As with all Pharma Services agreements, successful execution and development could mean adoption in future late-stage clinical trials to monitor patients at multiple timepoints. This could bring significant future revenue potential, as shown in Exhibit 1, especially if this leads to development of a companion diagnostic. Whilst this could take several years, the development path will be fully funded by the drug developers running the clinical trials.

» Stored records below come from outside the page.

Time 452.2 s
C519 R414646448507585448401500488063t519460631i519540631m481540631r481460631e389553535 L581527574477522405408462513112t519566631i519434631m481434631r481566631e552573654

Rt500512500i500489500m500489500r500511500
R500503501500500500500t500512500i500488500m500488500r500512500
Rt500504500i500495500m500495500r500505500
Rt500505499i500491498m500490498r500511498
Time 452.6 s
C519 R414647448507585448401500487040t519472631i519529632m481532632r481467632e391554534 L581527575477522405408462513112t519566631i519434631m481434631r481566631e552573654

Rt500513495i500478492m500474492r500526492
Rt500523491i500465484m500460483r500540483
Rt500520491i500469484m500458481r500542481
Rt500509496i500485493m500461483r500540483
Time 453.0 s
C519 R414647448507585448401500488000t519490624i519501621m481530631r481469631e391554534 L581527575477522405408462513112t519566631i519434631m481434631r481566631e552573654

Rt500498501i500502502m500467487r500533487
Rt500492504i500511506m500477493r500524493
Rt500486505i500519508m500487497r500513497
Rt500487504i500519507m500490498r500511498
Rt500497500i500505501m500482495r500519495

Exhibit 1: Pharma Services potential future revenue opportunities
Source: ANGLE

The Pharma Services business is supported by ANGLE’s dedicated UK-based certified laboratory. According to management, this has capacity to process over 40,000 samples per annum with pricing over $3,000 per sample depending on the level of complexity and the degree of evaluation desired. This could be scaled further to match demand as new contracts are executed.